A co-owner of a copyrighted work sues for infringement of the work. The court holds that the defendant had been granted a license by another co-owner, not a party, and therefore there was no infringement. The non-party co-owner then sues for copyright infringement in a new suit. Collateral estoppel or not?
“Not,” according to the District Court for the Central District of California. To distill it down a bit, the “Crump plaintiffs” and Dwayne Michael Carter, Jr. (Lil Wayne) were the co-owners of the copyrights in the songs in dispute, which had been used in a documentary film about Carter. Carter was not a party to the first suit (the New York suit) but later brought his own suit for copyright infringement against various parties including Joshua Krause, who worked on the film but was also not a party in the first suit. Krause claimed that the decision in the Crump case precluded the infringement claim in the second suit.

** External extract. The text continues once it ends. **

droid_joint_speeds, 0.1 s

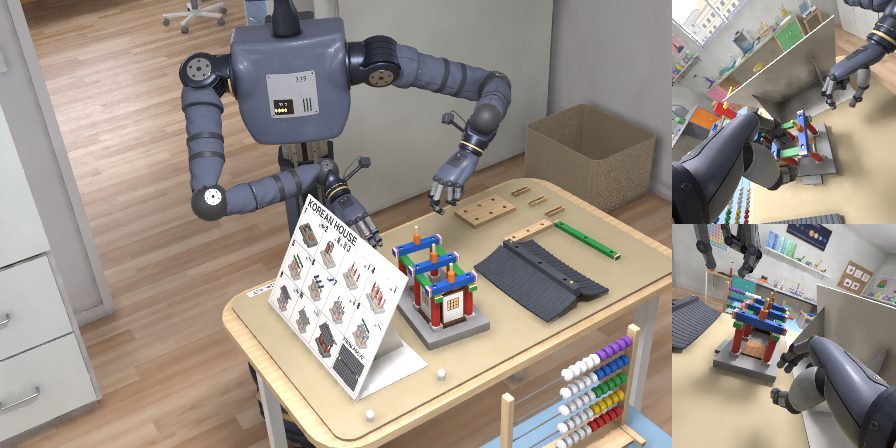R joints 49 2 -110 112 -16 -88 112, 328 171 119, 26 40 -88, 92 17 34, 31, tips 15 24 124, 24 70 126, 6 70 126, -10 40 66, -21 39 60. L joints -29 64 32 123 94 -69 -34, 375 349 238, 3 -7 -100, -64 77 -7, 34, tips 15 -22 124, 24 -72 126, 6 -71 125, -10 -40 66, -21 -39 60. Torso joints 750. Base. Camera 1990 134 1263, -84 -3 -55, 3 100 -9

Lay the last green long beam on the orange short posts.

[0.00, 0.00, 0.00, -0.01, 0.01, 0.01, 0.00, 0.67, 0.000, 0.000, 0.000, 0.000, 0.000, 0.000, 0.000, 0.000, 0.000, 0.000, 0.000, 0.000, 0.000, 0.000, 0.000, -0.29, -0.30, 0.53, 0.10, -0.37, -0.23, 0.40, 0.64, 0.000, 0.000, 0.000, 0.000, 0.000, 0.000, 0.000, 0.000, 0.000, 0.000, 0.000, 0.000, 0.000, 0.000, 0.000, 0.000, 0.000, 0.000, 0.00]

First a review of collateral estoppel:
|Collateral estoppel precludes the retrying of an issue previously determined by a “valid and final judgment.” The doctrine of collateral estoppel both “protect[s] litigants from the burden of relitigating an identical issue with the same party or his privy and promot[es] judicial economy.”When applying collateral estoppel to cases arising under California or federal law, courts must find that (1) the issue decided in the previous proceeding is identical to the current issue; (2) there was final judgment on the merits in the first proceeding; and (3) the party seeking to relitigate the issue was a party or privy to the first proceeding.|
The question was whether Carter was privy to the New York suit. The court described six circumstances by which a non-party might be bound by a prior decision:
|(1) a nonparty agrees to be bound by the determination of issues in another proceeding; (2) a substantive legal relationship exists, binding the parties (traditional privity); (3) adequate representation by a party to the suit holding the same interests as a nonparty; (4) a nonparty assumes control of the litigation in which that judgment was rendered; (5) a nonparty to previous litigation brings suit as “the designated representative” of a party to the prior action; or (6) a special statutory scheme “expressly foreclos[es] successive litigation by nonlitigants.”|
Here, Krause argued that the co-ownership created traditional privity between Carter and the Crump plaintiffs, but the court disagreed. It was a question of first impression, so the court looked to Davis v. Blige for guidance. Davis v. Blige is a Second Circuit case which held that a settling co-owner could not retroactively grant a license and extinguish claims by non-settling co-owners. Similarly here, the court held that applying collateral estoppel would “effectively allow one co-owner to rob another co-owner’s own right to sue for an accrued cause of action by being the first to the courthouse steps.” Krause’s claim under circumstance (3) above also failed.
While some disagree* with Davis v. Blige, the concept seems right in application in this case. Who better to litigate whether a license was granted that the supposed grantor?
Young Money Enter., LLC v. Digerati Holdings, LLC, No. 2:12-cv-07663-ODW(JCx) (C.D. Cal. Nov. 15, 2012).